Fig. 8 - A commercial type wide-band antenna.
Fig. 9 - Simple full-wave end-fire "array."
The two conductors of the J matching section are not actually balanced because
one connects to a dipole and the other is left open. Under these circumstances the
two currents cannot be exactly equal in each conductor. Because of this, there is
some radiation from the matching section as well as the dipole, and the reaction
between them distorts the doughnut pattern and may cause power to be radiated upwards.
This is undesirable where local coverage is important, as in police radio and general
amateur work.
The coaxial antenna, designed to eliminate much of this difficulty, is shown
in Fig. 5. It is a combination of coaxial feeder and a dipole antenna. The inner
conductor of the feeder is extended by a quarter-wave and this becomes the upper
half of the dipole radiator. The outer coaxial conductor is connected to a large
diameter sleeve which becomes the lower half of the dipole. The sleeve (like the
upper portion) must be a quarter-wave lone electrically. Because of its wide diameter,
however, its length is generally much less than this physically, and must be determined
by experiment or calculation.
In this antenna, fields due to the feeders cannot react upon the radiator, sections
due to the grounded shield of the coaxial cable. In addition, the two feeder currents
are balanced, one feeding the upper conductor and the other feeding the sleeve.

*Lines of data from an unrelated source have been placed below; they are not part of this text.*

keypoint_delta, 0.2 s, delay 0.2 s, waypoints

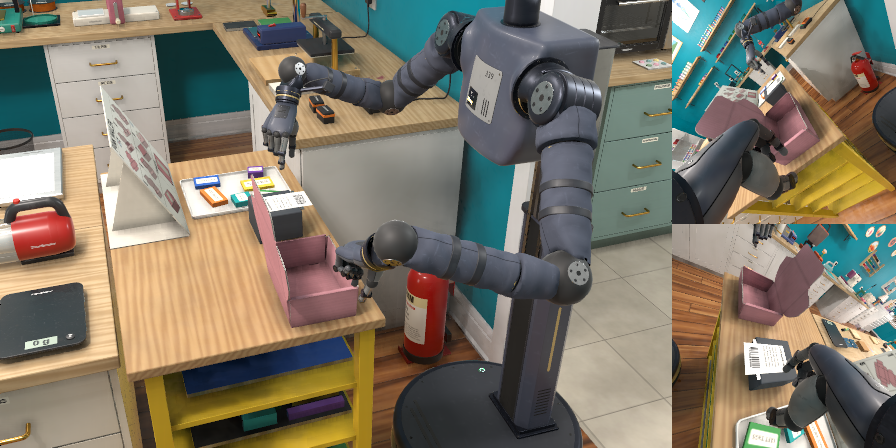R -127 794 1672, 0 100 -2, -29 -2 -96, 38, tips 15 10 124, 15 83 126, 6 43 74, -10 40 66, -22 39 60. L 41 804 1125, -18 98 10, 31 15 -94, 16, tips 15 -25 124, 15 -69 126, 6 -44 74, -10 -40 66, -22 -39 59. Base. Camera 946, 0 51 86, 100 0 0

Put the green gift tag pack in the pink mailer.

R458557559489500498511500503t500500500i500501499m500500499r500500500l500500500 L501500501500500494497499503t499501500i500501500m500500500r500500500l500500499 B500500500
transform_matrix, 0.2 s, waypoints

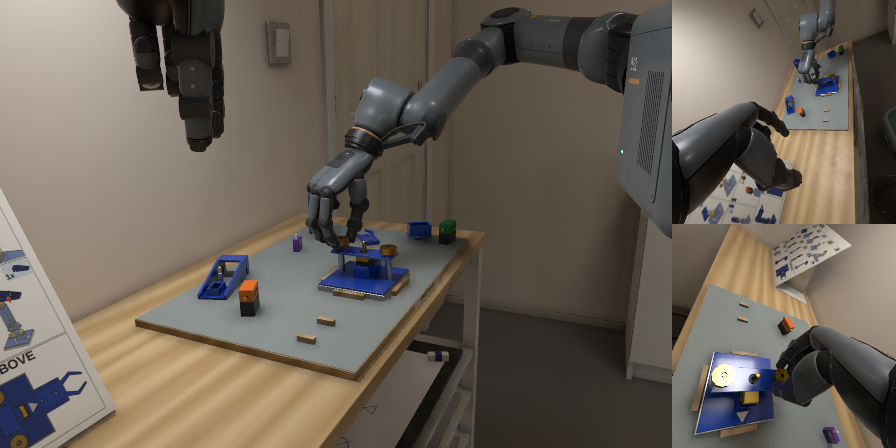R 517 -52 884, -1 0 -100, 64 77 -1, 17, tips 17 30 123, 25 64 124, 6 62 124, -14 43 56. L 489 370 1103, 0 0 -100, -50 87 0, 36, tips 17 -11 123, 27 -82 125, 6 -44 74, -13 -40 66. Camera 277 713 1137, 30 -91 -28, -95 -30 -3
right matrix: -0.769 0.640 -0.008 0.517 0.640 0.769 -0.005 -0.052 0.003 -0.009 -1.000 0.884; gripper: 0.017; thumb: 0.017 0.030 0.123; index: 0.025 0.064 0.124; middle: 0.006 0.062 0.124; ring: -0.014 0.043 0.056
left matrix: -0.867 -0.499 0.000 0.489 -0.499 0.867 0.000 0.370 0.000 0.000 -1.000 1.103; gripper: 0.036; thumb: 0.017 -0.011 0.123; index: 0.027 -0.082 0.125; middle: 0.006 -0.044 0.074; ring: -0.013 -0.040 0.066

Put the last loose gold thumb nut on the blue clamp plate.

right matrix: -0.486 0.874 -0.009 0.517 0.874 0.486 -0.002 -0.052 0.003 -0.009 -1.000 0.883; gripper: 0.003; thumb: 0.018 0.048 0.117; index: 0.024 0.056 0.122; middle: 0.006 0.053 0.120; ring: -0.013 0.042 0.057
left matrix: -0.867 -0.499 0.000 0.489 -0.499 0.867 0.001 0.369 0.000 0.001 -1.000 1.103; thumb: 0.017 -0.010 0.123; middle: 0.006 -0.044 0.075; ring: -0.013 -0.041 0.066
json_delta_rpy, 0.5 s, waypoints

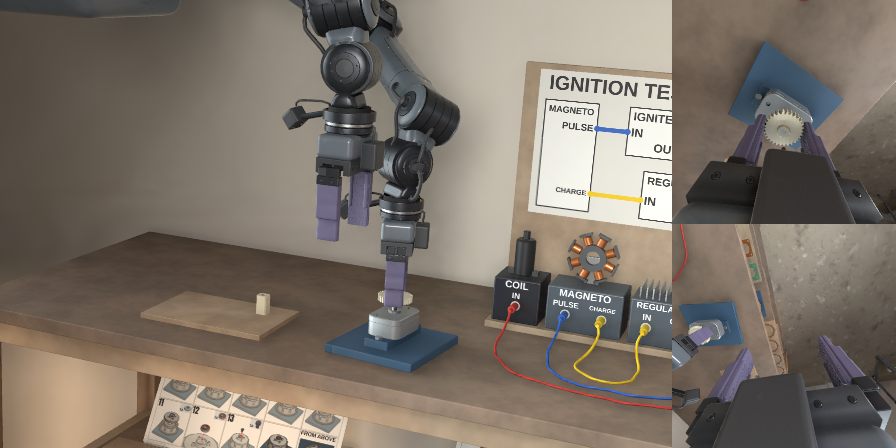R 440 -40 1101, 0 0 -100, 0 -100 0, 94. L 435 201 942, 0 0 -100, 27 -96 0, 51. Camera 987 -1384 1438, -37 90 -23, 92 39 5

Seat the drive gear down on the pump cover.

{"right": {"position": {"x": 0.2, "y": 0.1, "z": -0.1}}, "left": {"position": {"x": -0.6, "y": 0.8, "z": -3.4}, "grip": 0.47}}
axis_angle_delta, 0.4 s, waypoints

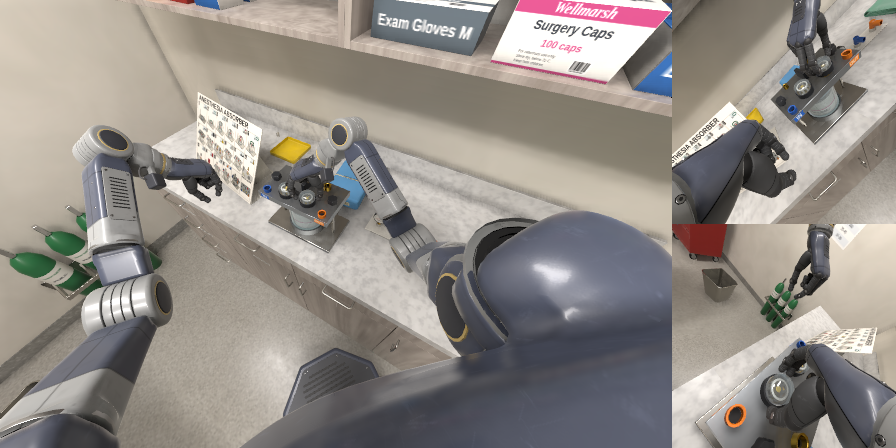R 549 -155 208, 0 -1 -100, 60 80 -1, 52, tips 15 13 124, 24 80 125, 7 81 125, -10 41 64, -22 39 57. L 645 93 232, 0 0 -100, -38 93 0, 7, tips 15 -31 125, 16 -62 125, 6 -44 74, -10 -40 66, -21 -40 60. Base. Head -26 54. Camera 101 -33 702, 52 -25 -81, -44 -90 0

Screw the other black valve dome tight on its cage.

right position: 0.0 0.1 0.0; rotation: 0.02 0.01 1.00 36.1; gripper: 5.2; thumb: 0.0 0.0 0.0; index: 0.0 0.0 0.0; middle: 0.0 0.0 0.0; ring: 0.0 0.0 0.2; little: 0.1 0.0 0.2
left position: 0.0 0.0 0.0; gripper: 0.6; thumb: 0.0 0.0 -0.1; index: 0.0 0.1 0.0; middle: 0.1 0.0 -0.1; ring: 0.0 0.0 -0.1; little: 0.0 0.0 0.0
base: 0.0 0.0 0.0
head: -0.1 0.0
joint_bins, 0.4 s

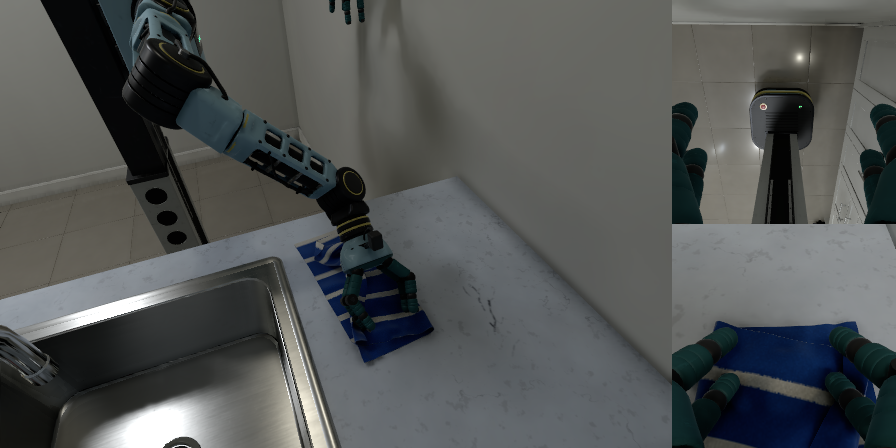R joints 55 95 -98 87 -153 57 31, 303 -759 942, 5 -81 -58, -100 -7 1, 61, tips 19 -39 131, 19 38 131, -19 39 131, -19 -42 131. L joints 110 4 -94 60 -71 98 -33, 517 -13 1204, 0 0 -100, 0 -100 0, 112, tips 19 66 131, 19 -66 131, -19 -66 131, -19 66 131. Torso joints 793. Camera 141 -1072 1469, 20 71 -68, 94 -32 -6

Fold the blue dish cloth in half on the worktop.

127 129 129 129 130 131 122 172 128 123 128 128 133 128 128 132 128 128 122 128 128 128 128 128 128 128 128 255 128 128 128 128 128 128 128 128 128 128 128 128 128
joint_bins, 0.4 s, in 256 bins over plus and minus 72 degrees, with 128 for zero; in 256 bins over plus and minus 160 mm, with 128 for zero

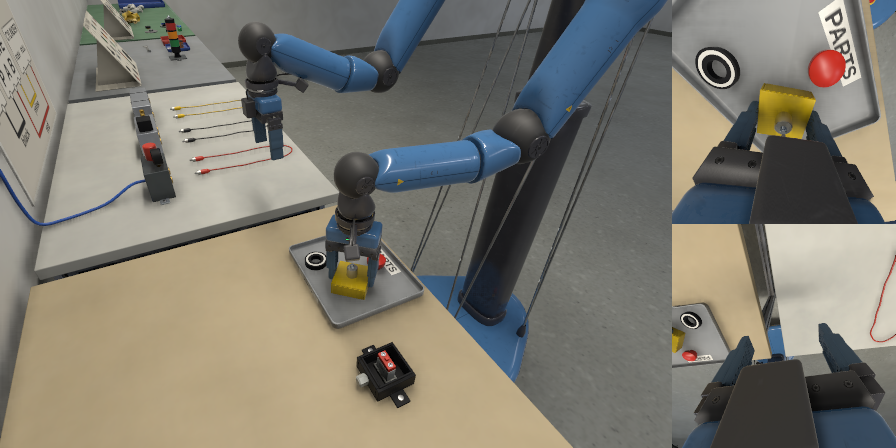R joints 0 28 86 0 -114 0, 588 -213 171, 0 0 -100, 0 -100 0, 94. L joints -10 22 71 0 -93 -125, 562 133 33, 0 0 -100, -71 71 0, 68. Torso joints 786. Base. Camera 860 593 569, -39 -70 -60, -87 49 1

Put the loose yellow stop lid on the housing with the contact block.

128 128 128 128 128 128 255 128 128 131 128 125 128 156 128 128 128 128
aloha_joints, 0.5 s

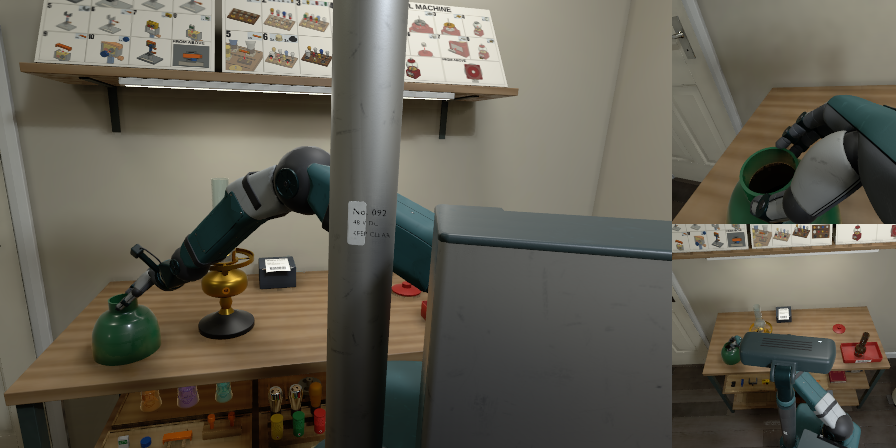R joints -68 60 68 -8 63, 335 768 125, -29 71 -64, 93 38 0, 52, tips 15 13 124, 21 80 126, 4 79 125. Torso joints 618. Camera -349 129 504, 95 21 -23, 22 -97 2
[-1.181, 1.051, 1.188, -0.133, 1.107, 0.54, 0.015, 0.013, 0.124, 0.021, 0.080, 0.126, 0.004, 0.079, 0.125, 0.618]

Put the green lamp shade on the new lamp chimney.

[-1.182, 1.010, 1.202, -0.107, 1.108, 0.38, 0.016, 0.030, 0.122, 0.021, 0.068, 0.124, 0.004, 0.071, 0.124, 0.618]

As a result, there is practically no high-angle radiation from this antenna and
it is an efficient type.
Ground Plane Antenna
High-angle radiation of power can also take place from the earth. This can be
eliminated by cancelling out all downward radiation so that none can be reflected
upwards. A ground plane right below the antenna can be introduced for this purpose.
Fig. 6 shows such an antenna. Electrically, it is a quarter-wave vertical radiator
mounted on an insulator and fed by the inner coaxial conductor. The outer conductor
feeds the ground plane, which is made of either four or six spokes or radials which
are mounted on a metal plate. Although these radials do not make a closed plane,
the effect at the very high frequencies is practically the same.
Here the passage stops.